Expanding the squared norms:

\[\|x' - x + \epsilon \nabla U(x)\|^2 = \|x' - x\|^2 + 2\epsilon(x' - x) \cdot \nabla U(x) + \epsilon^2 \|\nabla U(x)\|^2\]

When you subtract the backward norm from the forward norm, the $\|x' - x\|^2$ terms cancel, but we are left with:

\[\frac{1}{2} (x' - x) \cdot (\nabla U(x) + \nabla U(x')) + \frac{\epsilon}{4} (\|\nabla U(x)\|^2 - \|\nabla U(x')\|^2)\]

Now, compare this to the first-order Taylor expansion of the potential difference $U(x) - U(x')$. If $U$ is smooth, then:

\[U(x) - U(x') \approx \frac{1}{2} (x - x') \cdot (\nabla U(x) + \nabla U(x'))\]

Oops, we shouldn’t have anything of order $\mathcal{O}(\epsilon)$ ($(x - x')$) (or below $\mathcal{O}(1)$, which we thankfully do not have) left around. Meaning that the ULA transition generates an extra term of order $\mathcal{O}(\epsilon)$ that doesn’t exist in the target distribution’s geometry.
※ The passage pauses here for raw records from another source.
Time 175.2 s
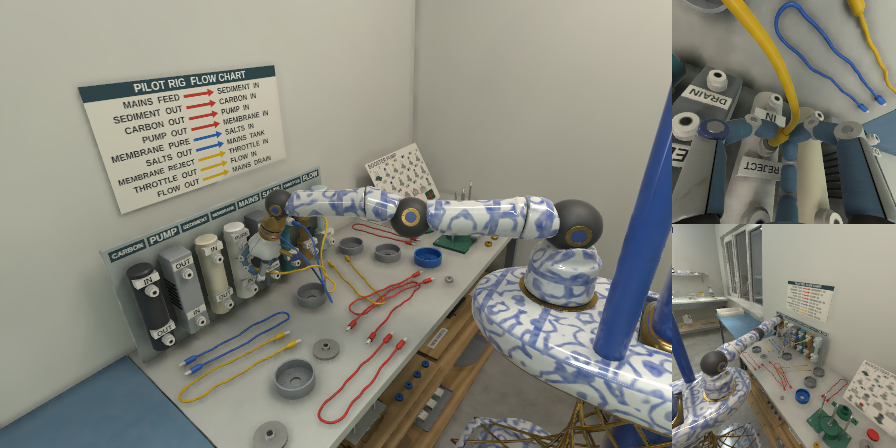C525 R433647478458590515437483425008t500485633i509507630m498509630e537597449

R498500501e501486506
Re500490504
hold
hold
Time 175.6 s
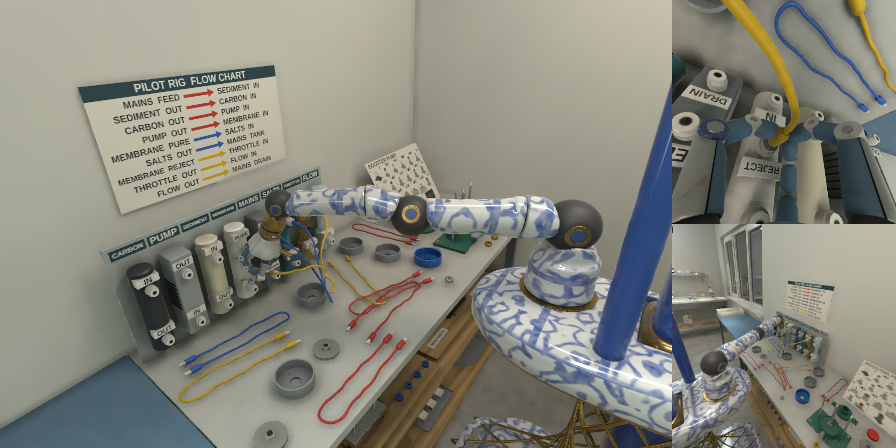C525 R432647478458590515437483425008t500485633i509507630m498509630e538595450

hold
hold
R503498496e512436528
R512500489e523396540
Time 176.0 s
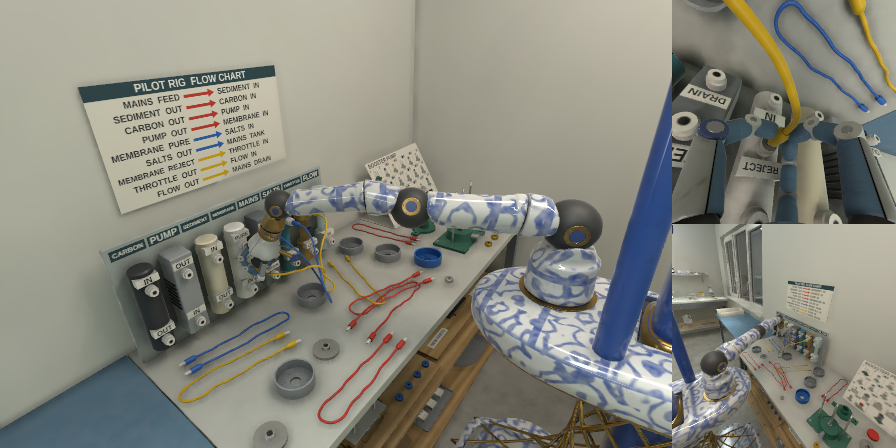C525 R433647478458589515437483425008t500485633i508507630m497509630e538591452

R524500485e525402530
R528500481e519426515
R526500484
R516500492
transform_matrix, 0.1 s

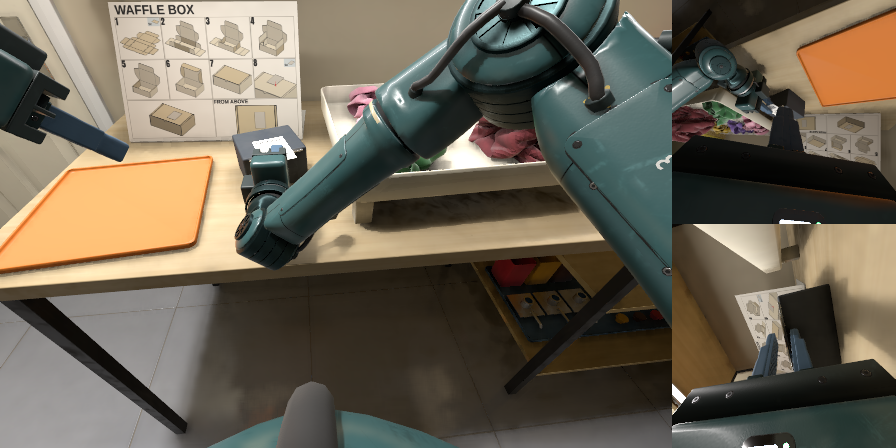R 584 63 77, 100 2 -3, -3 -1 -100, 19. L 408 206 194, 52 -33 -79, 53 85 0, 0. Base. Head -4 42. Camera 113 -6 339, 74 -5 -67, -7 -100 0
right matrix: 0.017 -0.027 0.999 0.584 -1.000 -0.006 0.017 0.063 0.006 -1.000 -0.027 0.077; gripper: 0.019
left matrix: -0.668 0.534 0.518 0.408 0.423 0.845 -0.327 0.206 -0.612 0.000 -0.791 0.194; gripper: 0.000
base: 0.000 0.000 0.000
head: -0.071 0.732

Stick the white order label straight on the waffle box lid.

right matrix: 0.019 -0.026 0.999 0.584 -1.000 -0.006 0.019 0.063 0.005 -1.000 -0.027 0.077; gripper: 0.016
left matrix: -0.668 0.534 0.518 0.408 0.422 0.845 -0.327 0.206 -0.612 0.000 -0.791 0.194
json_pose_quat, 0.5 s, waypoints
Specifically, the $\frac{\epsilon}{4} \|\nabla U\|^2$ terms and the higher-order remainders of the Taylor expansion don’t cancel out unless $\epsilon \to 0$, so if $\epsilon$ is finite, then we have a finite bias.
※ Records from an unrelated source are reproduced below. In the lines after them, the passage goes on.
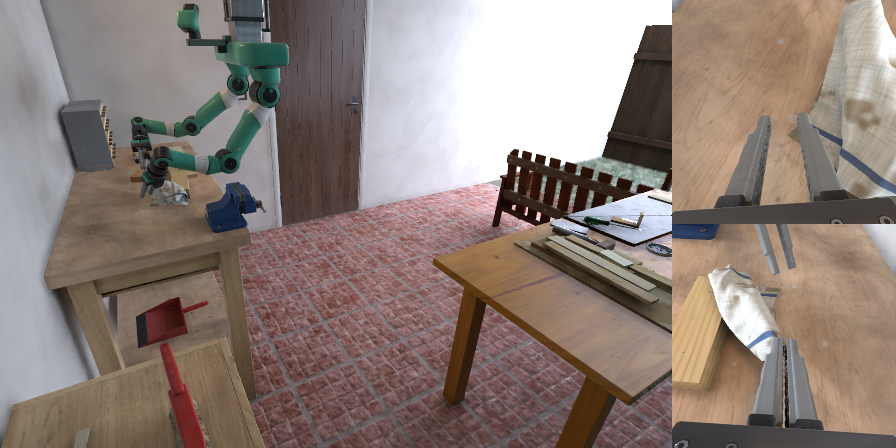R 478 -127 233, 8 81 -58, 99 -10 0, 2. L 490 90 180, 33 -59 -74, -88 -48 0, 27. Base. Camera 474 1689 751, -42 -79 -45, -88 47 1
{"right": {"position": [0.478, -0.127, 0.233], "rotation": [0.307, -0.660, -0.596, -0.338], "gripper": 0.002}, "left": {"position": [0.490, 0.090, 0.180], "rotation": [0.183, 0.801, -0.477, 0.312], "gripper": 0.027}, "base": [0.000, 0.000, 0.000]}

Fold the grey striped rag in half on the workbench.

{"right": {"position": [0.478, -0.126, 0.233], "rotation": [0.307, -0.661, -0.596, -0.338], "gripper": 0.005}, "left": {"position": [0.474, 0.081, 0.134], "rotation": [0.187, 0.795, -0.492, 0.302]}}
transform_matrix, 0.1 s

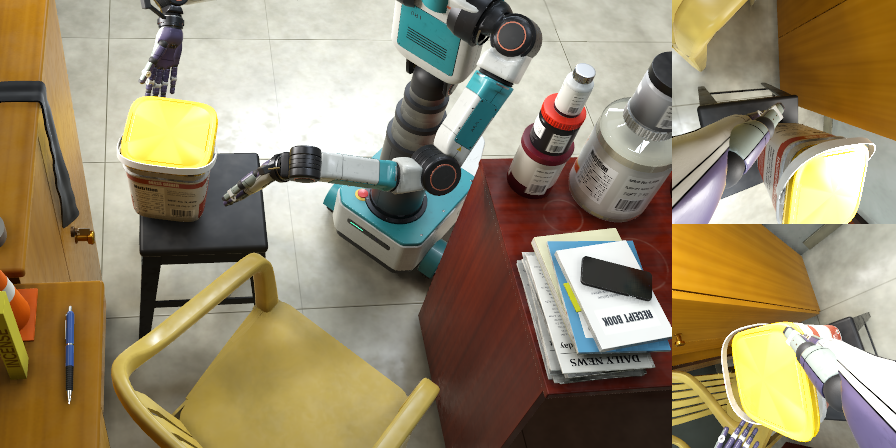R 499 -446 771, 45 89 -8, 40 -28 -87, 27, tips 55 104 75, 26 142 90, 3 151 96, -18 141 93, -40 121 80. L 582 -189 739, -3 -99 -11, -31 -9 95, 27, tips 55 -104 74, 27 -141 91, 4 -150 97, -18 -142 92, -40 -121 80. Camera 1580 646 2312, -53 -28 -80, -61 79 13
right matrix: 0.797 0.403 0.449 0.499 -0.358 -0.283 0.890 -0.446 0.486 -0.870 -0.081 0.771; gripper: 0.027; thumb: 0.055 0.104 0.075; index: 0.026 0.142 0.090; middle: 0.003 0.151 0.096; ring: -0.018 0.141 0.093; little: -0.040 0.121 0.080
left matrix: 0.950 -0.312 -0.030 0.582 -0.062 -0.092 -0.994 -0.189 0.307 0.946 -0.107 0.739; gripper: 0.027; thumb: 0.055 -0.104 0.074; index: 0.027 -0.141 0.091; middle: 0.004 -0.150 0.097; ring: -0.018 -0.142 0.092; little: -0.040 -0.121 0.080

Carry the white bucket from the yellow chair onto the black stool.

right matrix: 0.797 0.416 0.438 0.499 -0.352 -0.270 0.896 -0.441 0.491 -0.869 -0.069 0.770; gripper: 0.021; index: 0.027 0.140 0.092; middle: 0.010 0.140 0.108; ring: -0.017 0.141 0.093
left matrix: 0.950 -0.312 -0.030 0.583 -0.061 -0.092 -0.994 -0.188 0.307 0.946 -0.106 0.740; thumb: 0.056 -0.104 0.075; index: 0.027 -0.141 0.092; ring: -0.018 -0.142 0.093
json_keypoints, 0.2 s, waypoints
i.e. Because this ratio is not exactly $1$ (or the log-ratio isn’t $0$), the chain doesn’t converge to $\pi(x)$. It converges to a biased distribution $\pi_\epsilon(x)$ that is “stretched” by the gradient’s local curvature.

To fix this (discretization) gap, we treat the ULA update as a Metropolis-Hastings proposal. This gives us the Metropolis-Adjusted Langevin Algorithm (MALA).

With the same transition kernel (the probability of proposing $\theta'$ from $\theta$) shown again below:

\[q(\theta' \vert \theta) \propto \exp \left( -\frac{1}{4\epsilon} \| \theta' - (\theta - \epsilon \nabla U(\theta) )\|^2 \right),\]

which is basically the usual Metropolis-Hasting’s ‘kinda’ kernel with a symmetric gaussian, except the point that the gaussian is centred on isn’t the previous proposal, but the previous proposal minus the gradient! i.e. We’re more likely to sample higher probability regions.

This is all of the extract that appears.